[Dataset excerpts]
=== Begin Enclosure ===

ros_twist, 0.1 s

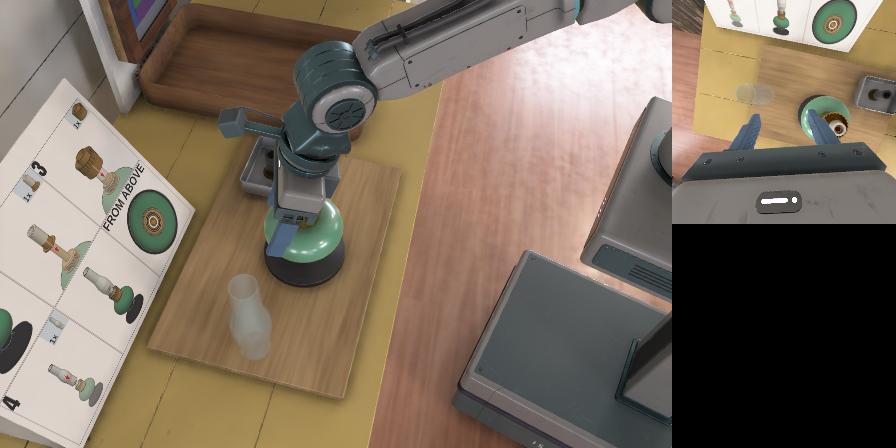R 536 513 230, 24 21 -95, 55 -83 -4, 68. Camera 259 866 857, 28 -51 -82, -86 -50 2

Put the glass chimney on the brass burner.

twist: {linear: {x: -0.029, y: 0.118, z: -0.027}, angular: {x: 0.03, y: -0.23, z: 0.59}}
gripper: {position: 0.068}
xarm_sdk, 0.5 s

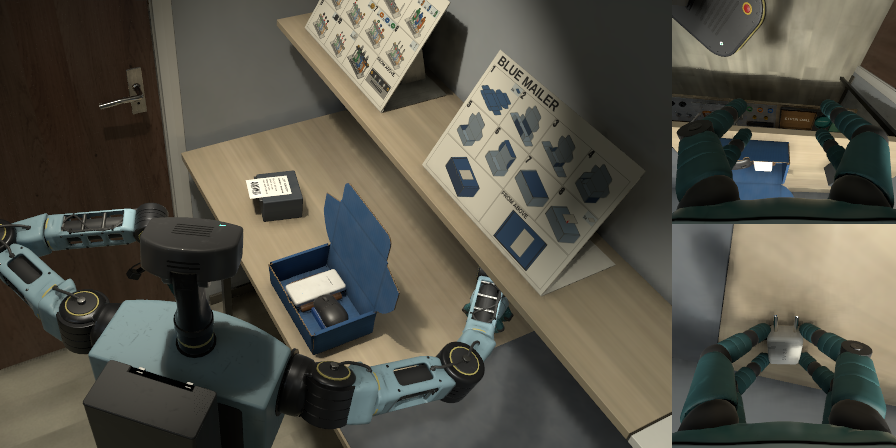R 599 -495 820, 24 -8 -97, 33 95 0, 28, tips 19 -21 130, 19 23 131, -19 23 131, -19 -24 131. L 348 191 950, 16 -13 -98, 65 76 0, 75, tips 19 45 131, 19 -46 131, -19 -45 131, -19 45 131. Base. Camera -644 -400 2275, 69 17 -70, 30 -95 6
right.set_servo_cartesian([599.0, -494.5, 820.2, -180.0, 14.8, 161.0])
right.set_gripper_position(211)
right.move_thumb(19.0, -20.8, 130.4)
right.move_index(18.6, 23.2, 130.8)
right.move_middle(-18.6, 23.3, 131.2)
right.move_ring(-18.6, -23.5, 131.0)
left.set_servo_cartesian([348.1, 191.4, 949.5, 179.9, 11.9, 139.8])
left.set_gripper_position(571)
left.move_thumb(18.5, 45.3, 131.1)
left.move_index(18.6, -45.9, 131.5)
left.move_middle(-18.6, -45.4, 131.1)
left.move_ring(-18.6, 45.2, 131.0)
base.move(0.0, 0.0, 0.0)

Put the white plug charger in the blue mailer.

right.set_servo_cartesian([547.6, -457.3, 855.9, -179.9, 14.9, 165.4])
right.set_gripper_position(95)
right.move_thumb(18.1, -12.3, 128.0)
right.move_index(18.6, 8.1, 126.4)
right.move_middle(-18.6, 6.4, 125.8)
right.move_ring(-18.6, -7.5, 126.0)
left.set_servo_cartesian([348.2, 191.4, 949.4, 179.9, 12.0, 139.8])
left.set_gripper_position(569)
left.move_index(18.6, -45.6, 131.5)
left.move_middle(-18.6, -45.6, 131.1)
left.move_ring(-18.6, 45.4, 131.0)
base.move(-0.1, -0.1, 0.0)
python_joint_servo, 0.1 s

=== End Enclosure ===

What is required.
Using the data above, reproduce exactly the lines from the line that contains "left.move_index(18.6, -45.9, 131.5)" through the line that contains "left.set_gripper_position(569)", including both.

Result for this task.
left.move_index(18.6, -45.9, 131.5)
left.move_middle(-18.6, -45.4, 131.1)
left.move_ring(-18.6, 45.2, 131.0)
base.move(0.0, 0.0, 0.0)

Put the white plug charger in the blue mailer.

right.set_servo_cartesian([547.6, -457.3, 855.9, -179.9, 14.9, 165.4])
right.set_gripper_position(95)
right.move_thumb(18.1, -12.3, 128.0)
right.move_index(18.6, 8.1, 126.4)
right.move_middle(-18.6, 6.4, 125.8)
right.move_ring(-18.6, -7.5, 126.0)
left.set_servo_cartesian([348.2, 191.4, 949.4, 179.9, 12.0, 139.8])
left.set_gripper_position(569)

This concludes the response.